Tracking response metrics
Measure response quality:
- Which landing page gets more time on page?
- Who fills out the email sign-up form?
- Which group shows urgency to solve the problem?
- Where are signups coming from?
Let data guide your focus:
- Landing page conversion rates
- Quality of conversations with sign ups
- Cost to reach each segment
Even though our research suggests both segments have strong pain points, let their response to our landing pages tell us which one to focus on first. Research gives us direction, but real-world validation confirms where to invest our time.
When to start building your MVP?
The right time to start building is when you have:
- Clear validation from your landing page tests (aim for 10-20 highly engaged signups)
- Consistent patterns in the feedback and pain points described
- Potential customers actively asking when they can try your solution
- Enough understanding of the problem to scope a focused MVP
While building, don't go silent. Keep nurturing your waitlist with progress updates, additional insights, and opportunities for feedback. This maintains momentum and ensures you'll have engaged users ready for launch.
Don't wait for hundreds of signups. What matters more is the quality of engagement and consistency of the problem description across your early supporters.

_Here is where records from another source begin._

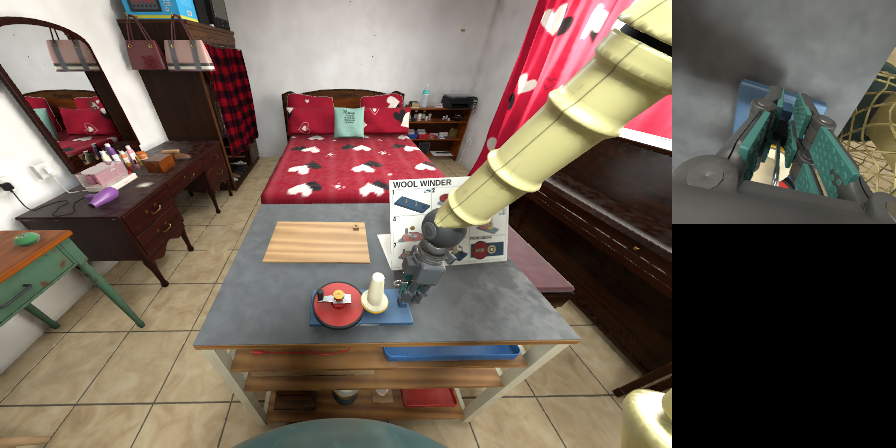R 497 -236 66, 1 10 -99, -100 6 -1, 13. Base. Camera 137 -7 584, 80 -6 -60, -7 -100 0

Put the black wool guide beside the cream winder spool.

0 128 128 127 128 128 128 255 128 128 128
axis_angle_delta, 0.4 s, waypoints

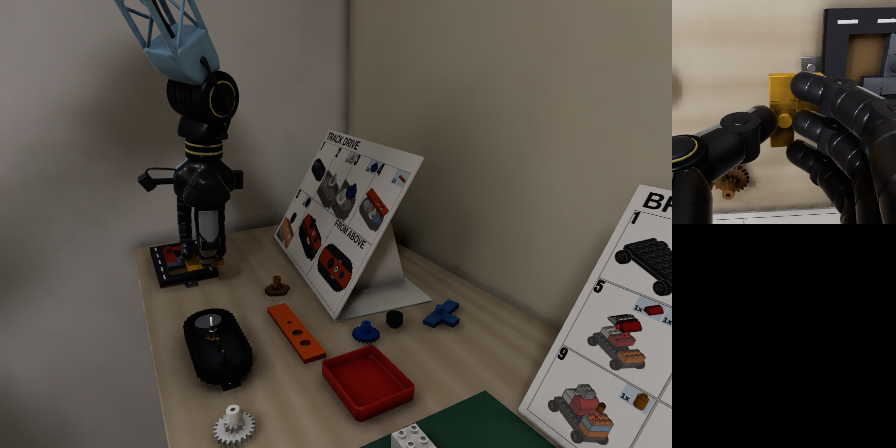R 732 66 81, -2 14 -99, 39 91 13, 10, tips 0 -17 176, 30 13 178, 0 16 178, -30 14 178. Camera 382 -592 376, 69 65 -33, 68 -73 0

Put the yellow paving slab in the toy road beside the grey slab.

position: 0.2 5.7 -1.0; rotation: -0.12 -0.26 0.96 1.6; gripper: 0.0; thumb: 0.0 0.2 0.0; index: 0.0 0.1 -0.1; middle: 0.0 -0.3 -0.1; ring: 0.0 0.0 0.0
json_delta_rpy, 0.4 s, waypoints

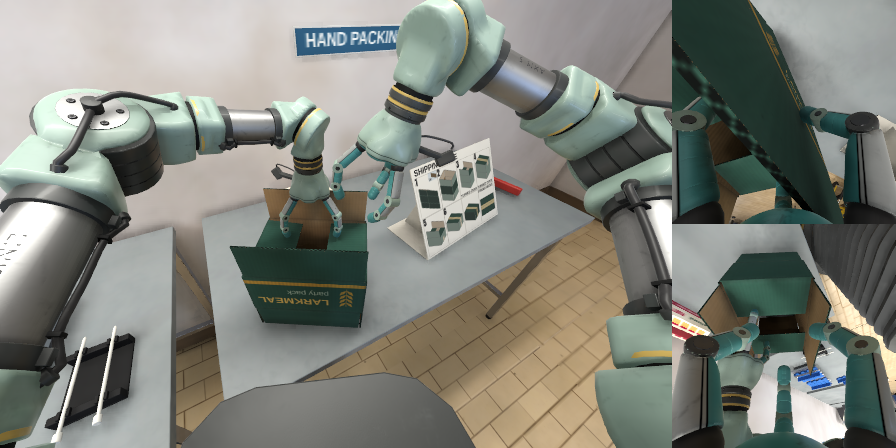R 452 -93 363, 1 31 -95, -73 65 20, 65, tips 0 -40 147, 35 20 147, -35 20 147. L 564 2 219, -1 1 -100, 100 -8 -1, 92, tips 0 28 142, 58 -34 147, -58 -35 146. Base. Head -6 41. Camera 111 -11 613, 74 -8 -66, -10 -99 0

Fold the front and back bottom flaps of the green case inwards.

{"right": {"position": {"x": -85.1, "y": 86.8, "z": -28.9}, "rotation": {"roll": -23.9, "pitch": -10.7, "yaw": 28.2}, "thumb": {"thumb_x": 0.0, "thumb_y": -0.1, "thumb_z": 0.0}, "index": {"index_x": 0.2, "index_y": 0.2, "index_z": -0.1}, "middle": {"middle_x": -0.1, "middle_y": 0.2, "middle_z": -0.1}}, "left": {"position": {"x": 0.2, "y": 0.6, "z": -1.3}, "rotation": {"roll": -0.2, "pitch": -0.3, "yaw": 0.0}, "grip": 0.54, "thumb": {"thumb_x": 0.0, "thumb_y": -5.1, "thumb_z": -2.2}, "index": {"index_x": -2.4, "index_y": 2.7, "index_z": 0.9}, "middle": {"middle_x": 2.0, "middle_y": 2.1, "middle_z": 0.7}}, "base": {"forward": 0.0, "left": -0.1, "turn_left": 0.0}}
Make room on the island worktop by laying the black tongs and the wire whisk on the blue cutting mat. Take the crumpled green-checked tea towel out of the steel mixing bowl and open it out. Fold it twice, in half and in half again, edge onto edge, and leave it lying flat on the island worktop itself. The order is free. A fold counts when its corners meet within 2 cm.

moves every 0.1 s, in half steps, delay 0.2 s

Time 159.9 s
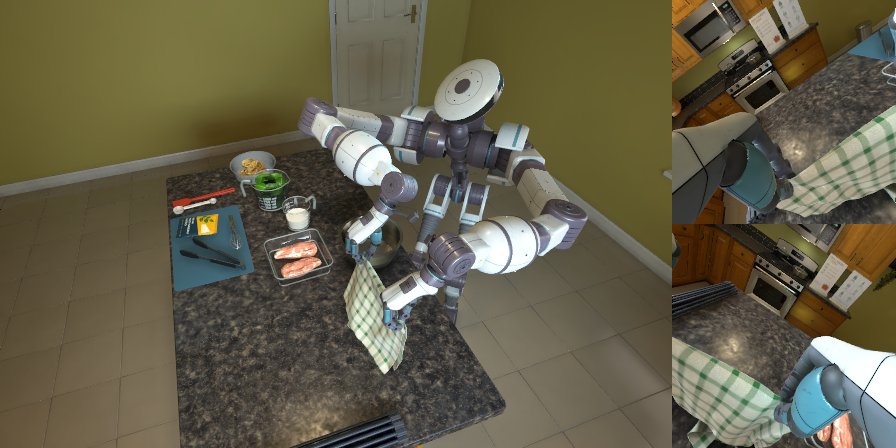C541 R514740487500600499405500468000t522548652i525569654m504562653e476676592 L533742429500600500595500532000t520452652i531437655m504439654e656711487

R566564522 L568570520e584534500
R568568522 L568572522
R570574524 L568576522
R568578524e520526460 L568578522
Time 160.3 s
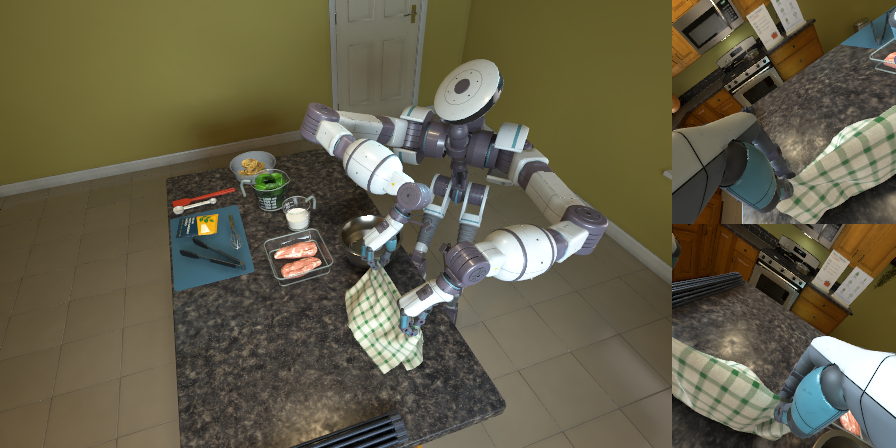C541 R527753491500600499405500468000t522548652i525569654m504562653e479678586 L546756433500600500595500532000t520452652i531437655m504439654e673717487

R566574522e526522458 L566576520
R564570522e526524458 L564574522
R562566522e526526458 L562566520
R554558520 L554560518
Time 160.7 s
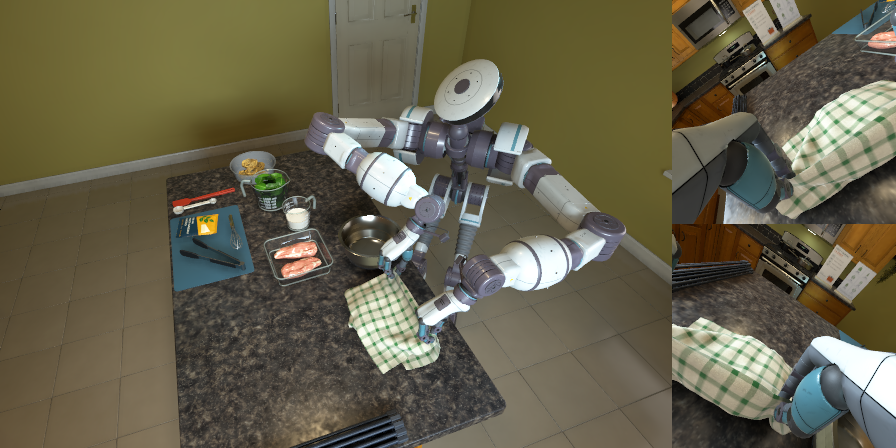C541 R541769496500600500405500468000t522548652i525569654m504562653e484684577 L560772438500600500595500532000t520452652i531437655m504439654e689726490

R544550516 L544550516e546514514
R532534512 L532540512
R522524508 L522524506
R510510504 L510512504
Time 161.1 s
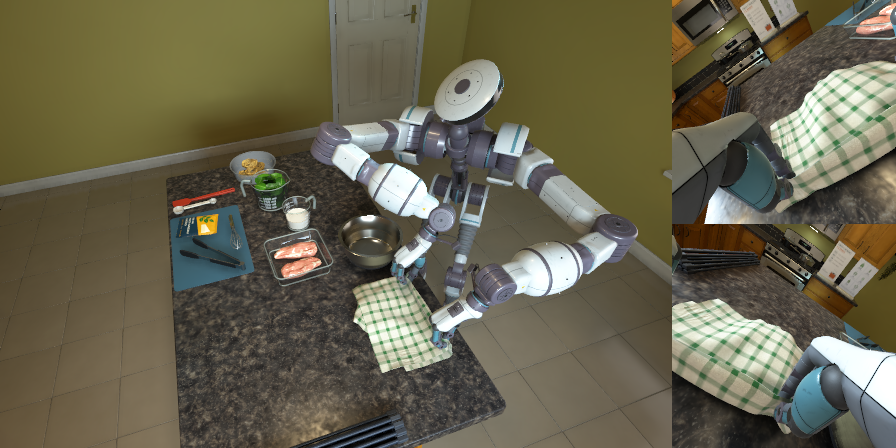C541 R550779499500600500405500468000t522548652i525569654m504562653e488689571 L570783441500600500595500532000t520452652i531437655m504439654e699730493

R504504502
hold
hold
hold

Remember: Your goal isn't to build the perfect solution right away. It's to create something focused enough to solve the core pain point for your most engaged early adopters.
Your Sell First checklist
- Map your customer research:
- Use part 3 for this.
- Create targeted landing pages:
- Write headlines using their exact painful language
- Include "you're not alone" evidence from research
- Show deep understanding of their situation
- Showcase the solution
- Add simple email capture for waitlist
- Drive targeted traffic:
- Paid approach:
- Set up small, targeted ads ($100-200 budget)
- Test different pain point headlines
- Track CTR and conversion rates
- Organic approach:
- Participate in relevant communities
- Share helpful insights from your research
- Answer related questions
- Drop your landing page when relevant
- Paid approach:
- Track response quality:
- Aim for 10-20 highly engaged signups
- Measure time on page
- Monitor conversion rates
- Evaluate quality of conversations
- Document specific feedback patterns
- Analyze and iterate:
- Identify which segment responds better
- Refine messaging based on feedback
- Adjust traffic strategy as needed
- Document specific problem patterns
- Prepare for MVP scoping
Next steps
Don't wait for MVP perfection. Here's why:
- Every day you spend building without validation is a day you could be learning from real customers
- The longer you wait, the more attached you'll become to your current vision
- The market isn't waiting - customer problems need solving now
Your next step is simple: Take one hour today to find and analyse 8-12 Reddit threads in your target market. Then use the template above to create a basic landing page tomorrow.
The worst case? You spend a few days learning your idea needs adjustment. The best case? You'll have paying customers waiting before you write a single line of code.
Which outcome would you rather have three months from now?